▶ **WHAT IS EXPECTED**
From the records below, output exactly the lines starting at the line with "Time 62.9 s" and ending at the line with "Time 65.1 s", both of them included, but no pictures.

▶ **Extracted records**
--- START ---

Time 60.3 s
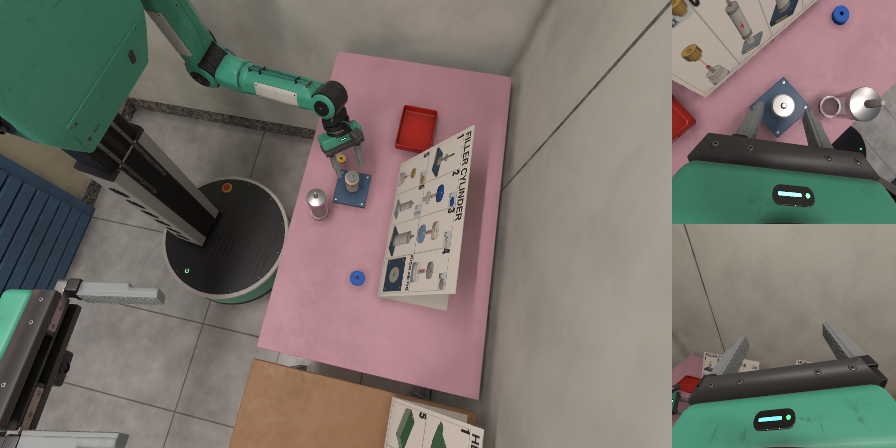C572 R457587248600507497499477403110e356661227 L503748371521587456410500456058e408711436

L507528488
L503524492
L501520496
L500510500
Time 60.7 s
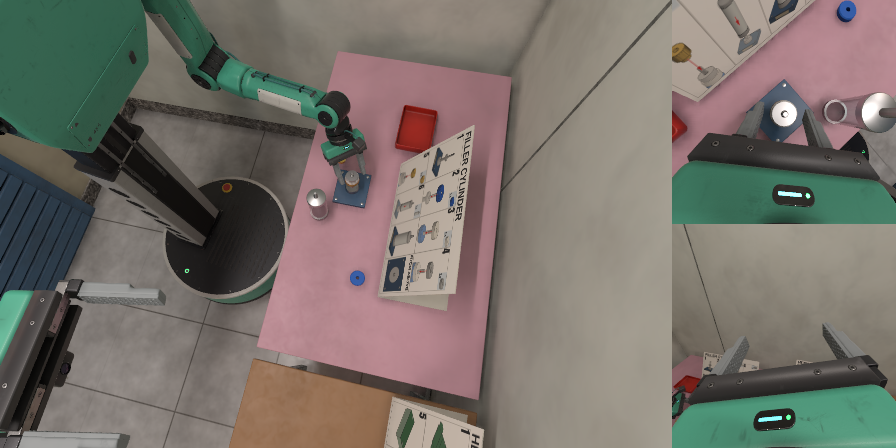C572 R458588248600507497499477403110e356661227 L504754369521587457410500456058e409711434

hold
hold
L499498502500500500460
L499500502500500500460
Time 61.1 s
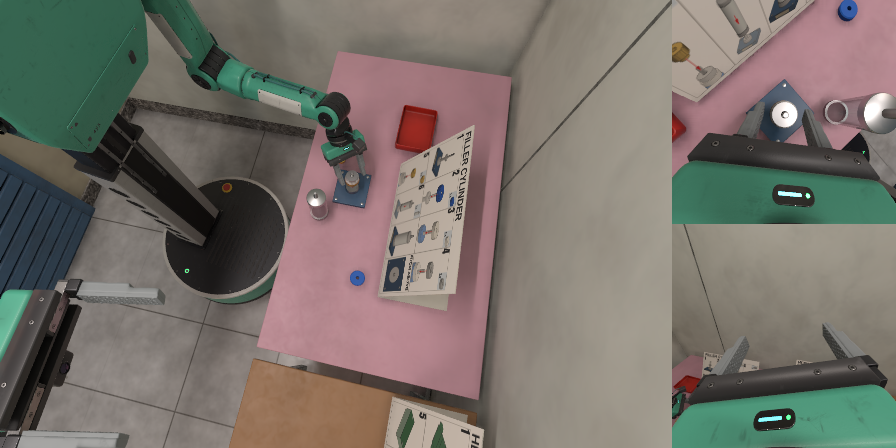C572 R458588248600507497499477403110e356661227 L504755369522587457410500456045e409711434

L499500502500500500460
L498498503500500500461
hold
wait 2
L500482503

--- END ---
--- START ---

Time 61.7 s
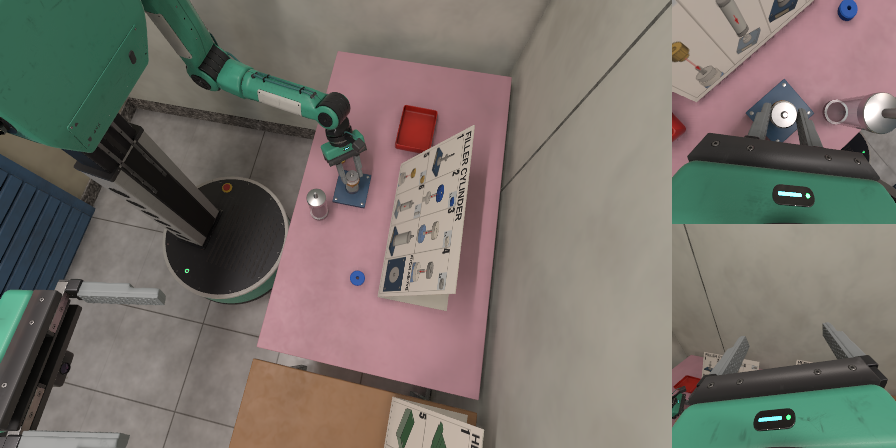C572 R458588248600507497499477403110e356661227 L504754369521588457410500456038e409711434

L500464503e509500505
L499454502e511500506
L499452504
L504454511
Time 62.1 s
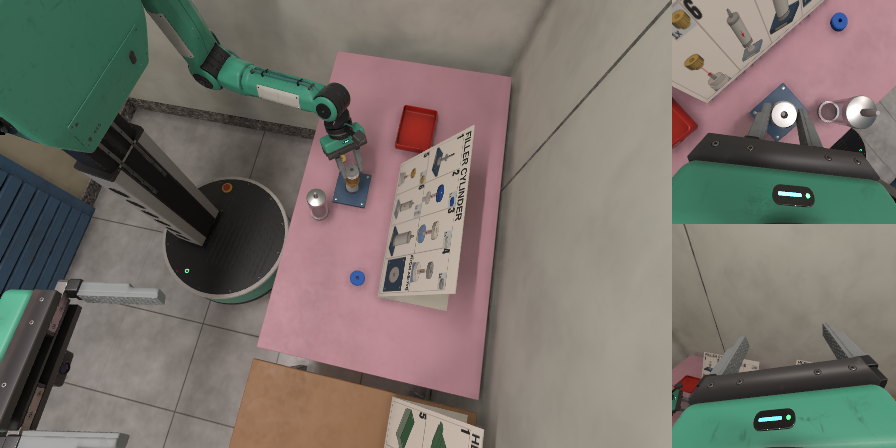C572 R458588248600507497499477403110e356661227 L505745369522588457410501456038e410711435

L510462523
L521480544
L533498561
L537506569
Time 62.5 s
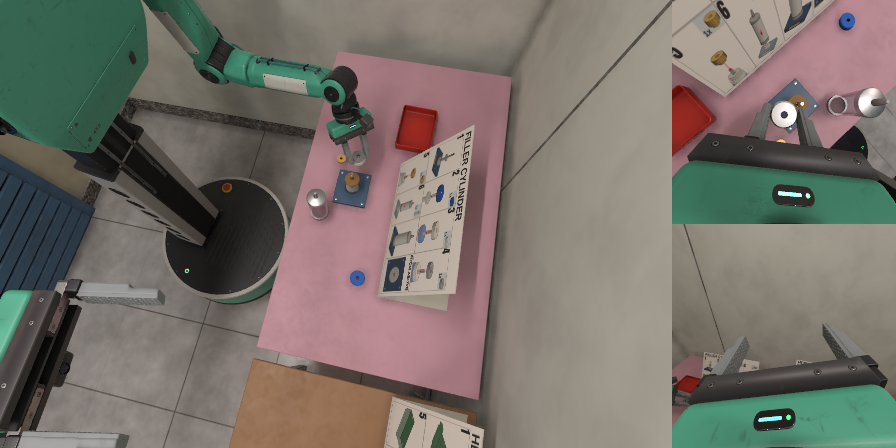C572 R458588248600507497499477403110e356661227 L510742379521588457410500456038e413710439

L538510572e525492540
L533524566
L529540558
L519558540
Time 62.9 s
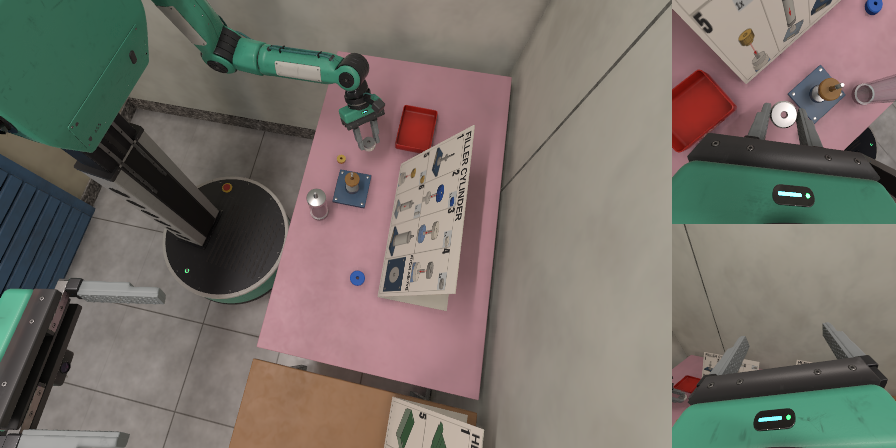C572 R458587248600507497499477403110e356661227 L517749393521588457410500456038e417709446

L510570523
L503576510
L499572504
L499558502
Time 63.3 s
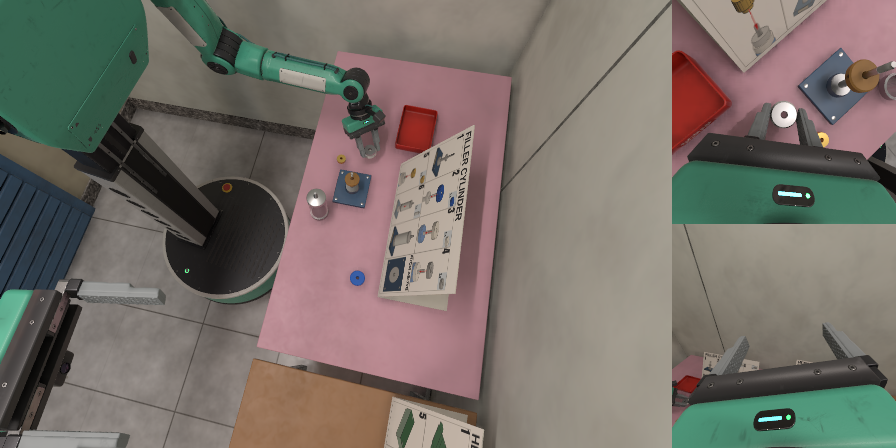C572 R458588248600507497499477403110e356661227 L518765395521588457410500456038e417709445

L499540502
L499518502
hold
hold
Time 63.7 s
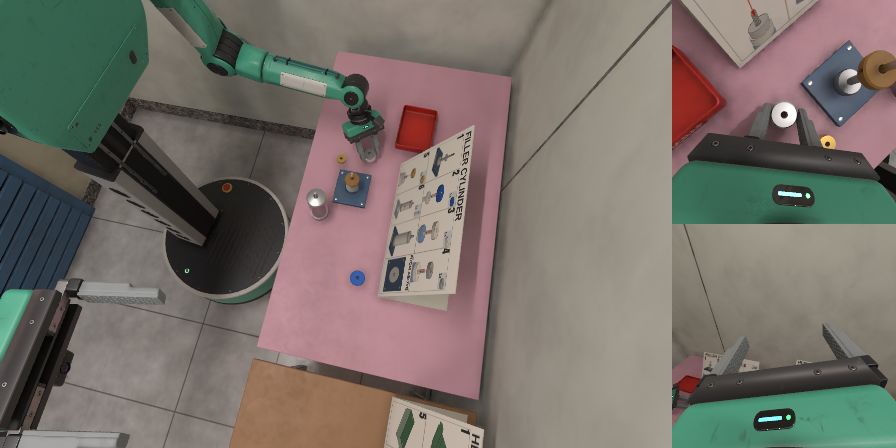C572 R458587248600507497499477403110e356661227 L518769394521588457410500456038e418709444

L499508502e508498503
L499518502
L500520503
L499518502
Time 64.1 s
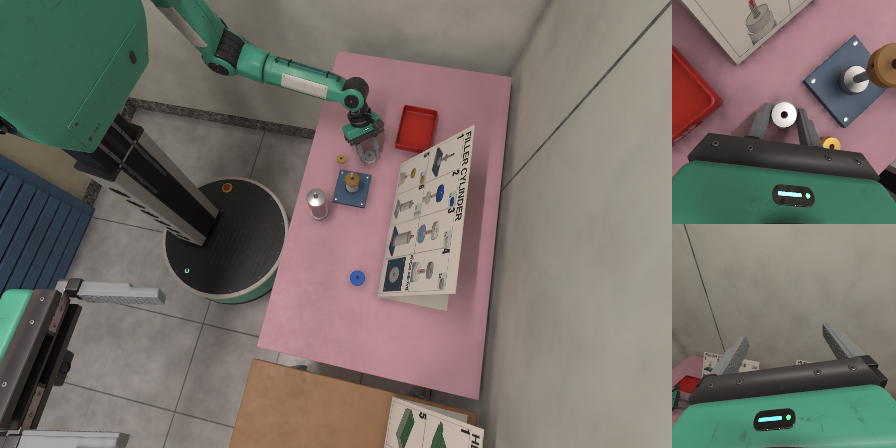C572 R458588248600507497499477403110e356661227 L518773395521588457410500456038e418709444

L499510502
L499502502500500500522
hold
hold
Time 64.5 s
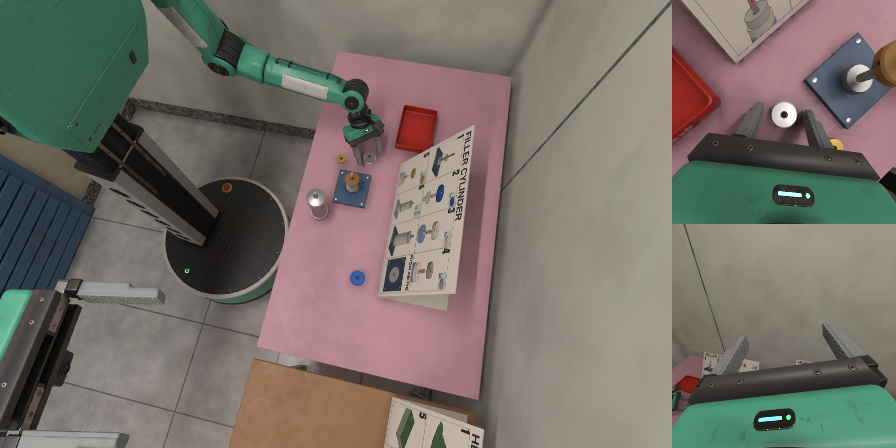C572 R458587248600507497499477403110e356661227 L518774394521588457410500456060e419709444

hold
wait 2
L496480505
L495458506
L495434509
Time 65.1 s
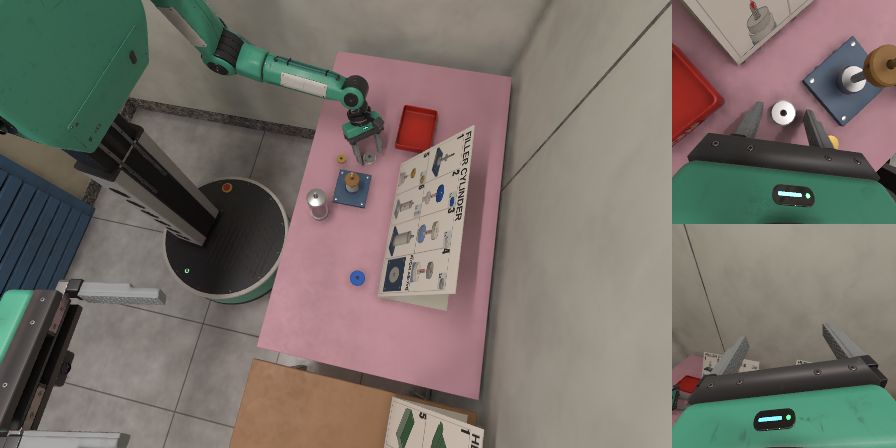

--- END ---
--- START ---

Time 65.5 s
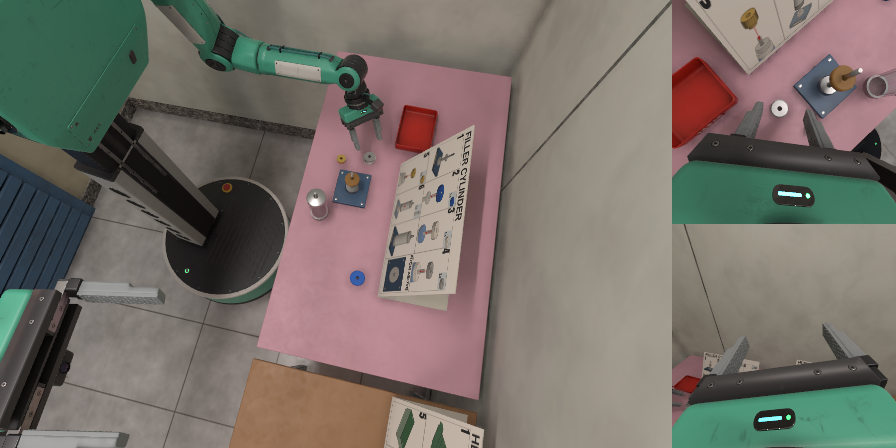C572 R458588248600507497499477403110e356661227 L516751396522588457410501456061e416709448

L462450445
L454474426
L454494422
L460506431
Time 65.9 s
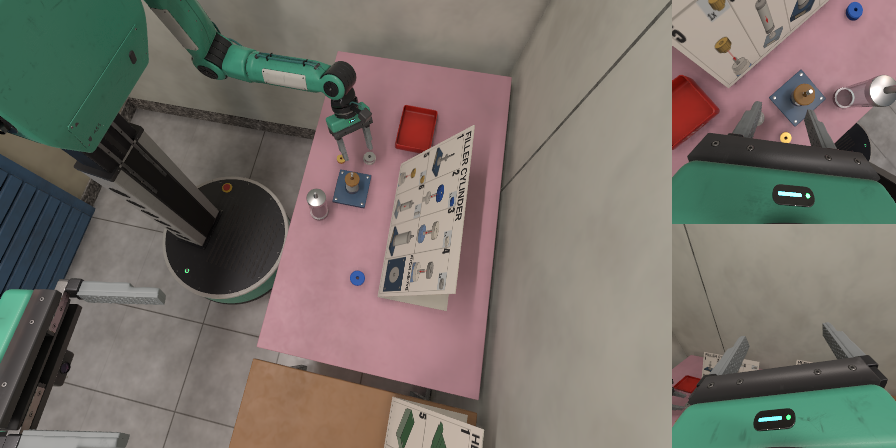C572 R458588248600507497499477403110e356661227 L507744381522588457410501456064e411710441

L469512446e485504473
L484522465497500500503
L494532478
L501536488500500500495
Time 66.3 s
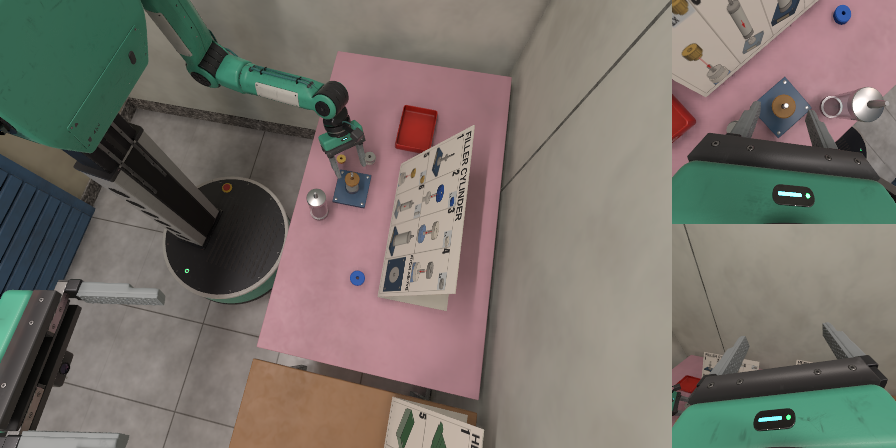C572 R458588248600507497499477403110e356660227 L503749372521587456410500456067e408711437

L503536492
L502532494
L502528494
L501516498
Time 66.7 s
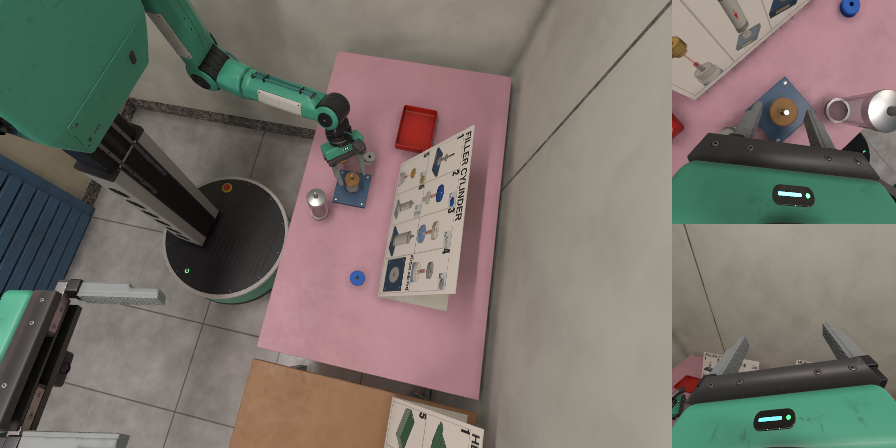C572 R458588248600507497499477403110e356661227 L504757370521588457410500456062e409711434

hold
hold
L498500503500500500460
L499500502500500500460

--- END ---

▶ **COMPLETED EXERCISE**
Time 62.9 s
C572 R458587248600507497499477403110e356661227 L517749393521588457410500456038e417709446

L510570523
L503576510
L499572504
L499558502
Time 63.3 s
C572 R458588248600507497499477403110e356661227 L518765395521588457410500456038e417709445

L499540502
L499518502
hold
hold
Time 63.7 s
C572 R458587248600507497499477403110e356661227 L518769394521588457410500456038e418709444

L499508502e508498503
L499518502
L500520503
L499518502
Time 64.1 s
C572 R458588248600507497499477403110e356661227 L518773395521588457410500456038e418709444

L499510502
L499502502500500500522
hold
hold
Time 64.5 s
C572 R458587248600507497499477403110e356661227 L518774394521588457410500456060e419709444

hold
wait 2
L496480505
L495458506
L495434509
Time 65.1 s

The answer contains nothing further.